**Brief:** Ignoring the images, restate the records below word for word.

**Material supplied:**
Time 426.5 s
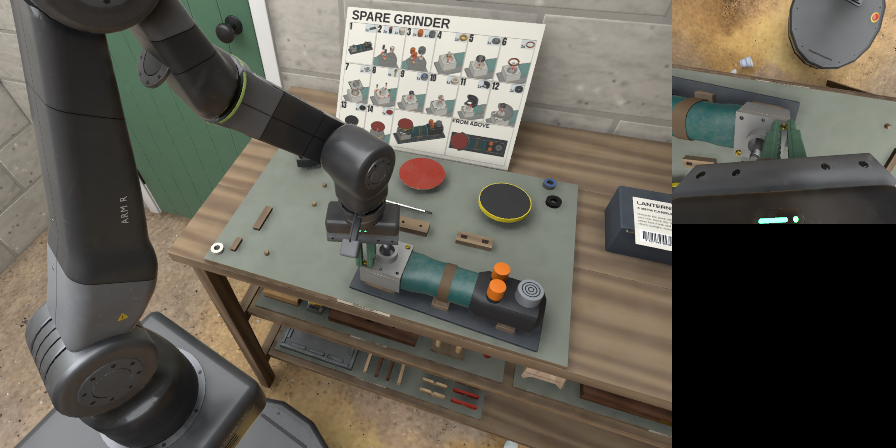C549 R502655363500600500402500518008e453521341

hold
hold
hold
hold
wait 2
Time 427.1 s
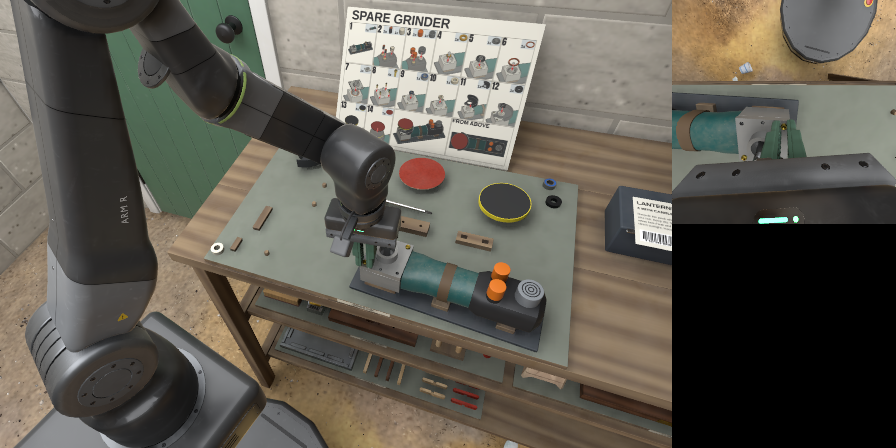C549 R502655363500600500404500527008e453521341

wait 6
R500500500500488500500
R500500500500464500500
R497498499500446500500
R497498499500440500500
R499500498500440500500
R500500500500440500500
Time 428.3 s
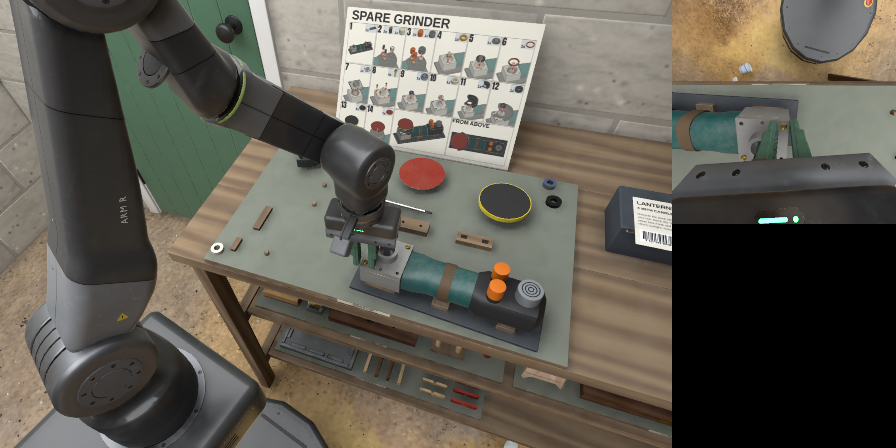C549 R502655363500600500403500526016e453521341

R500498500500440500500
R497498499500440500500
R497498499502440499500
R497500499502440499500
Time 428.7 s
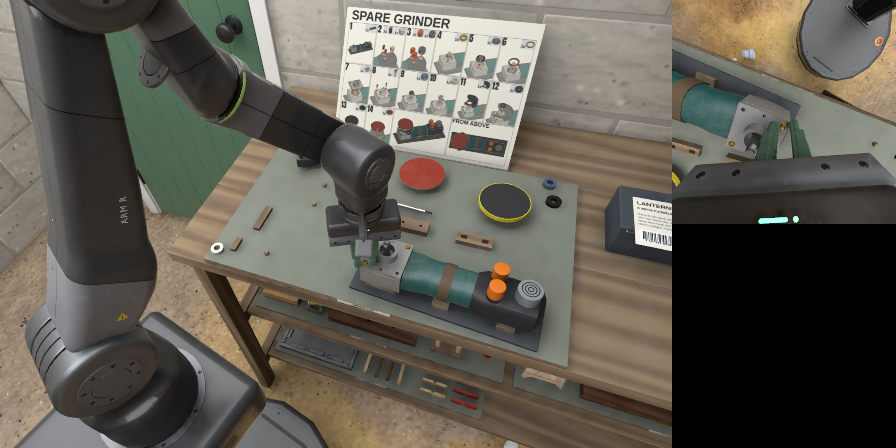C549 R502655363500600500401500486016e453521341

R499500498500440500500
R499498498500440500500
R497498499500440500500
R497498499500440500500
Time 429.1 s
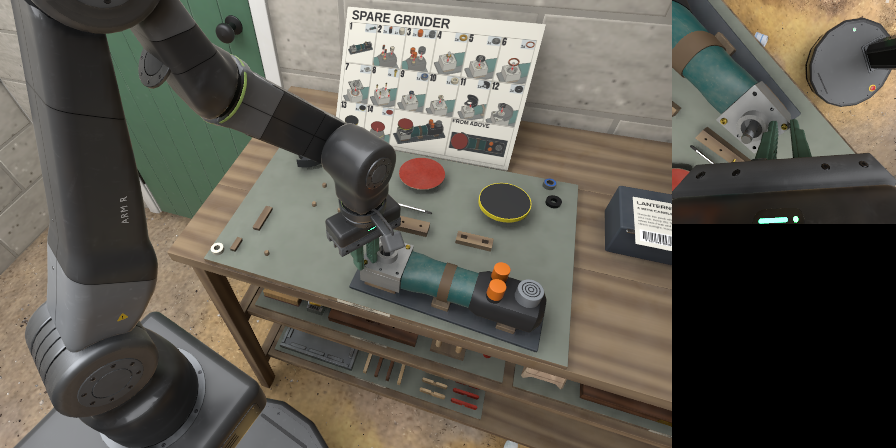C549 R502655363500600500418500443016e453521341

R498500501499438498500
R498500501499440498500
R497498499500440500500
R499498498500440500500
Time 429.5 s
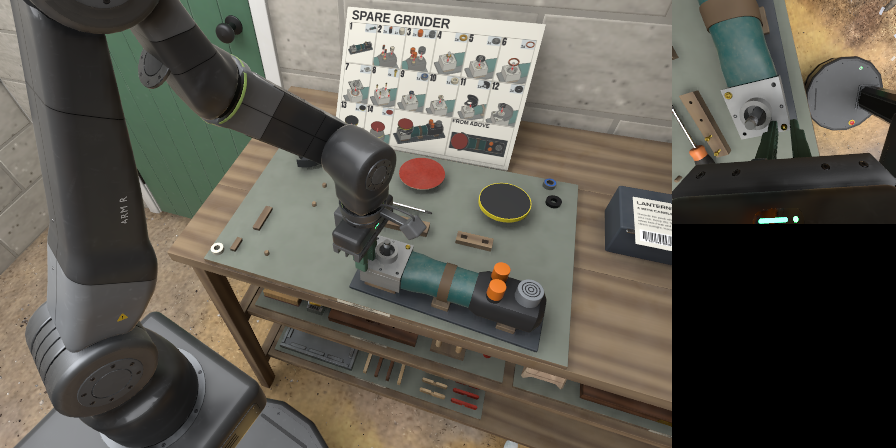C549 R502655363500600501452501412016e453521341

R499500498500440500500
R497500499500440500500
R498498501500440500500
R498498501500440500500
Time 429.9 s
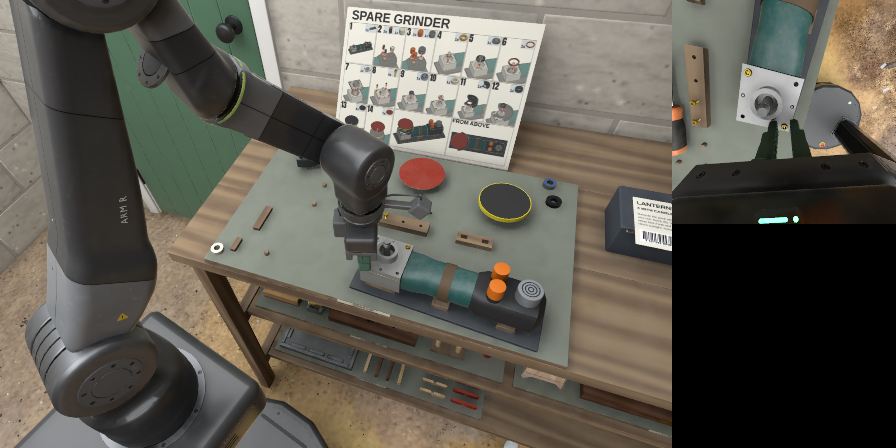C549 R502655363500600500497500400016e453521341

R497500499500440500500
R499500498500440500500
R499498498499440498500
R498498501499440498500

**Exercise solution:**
Time 426.5 s
C549 R502655363500600500402500518008e453521341

hold
hold
hold
hold
wait 2
Time 427.1 s
C549 R502655363500600500404500527008e453521341

wait 6
R500500500500488500500
R500500500500464500500
R497498499500446500500
R497498499500440500500
R499500498500440500500
R500500500500440500500
Time 428.3 s
C549 R502655363500600500403500526016e453521341

R500498500500440500500
R497498499500440500500
R497498499502440499500
R497500499502440499500
Time 428.7 s
C549 R502655363500600500401500486016e453521341

R499500498500440500500
R499498498500440500500
R497498499500440500500
R497498499500440500500
Time 429.1 s
C549 R502655363500600500418500443016e453521341

R498500501499438498500
R498500501499440498500
R497498499500440500500
R499498498500440500500
Time 429.5 s
C549 R502655363500600501452501412016e453521341

R499500498500440500500
R497500499500440500500
R498498501500440500500
R498498501500440500500
Time 429.9 s
C549 R502655363500600500497500400016e453521341

R497500499500440500500
R499500498500440500500
R499498498499440498500
R498498501499440498500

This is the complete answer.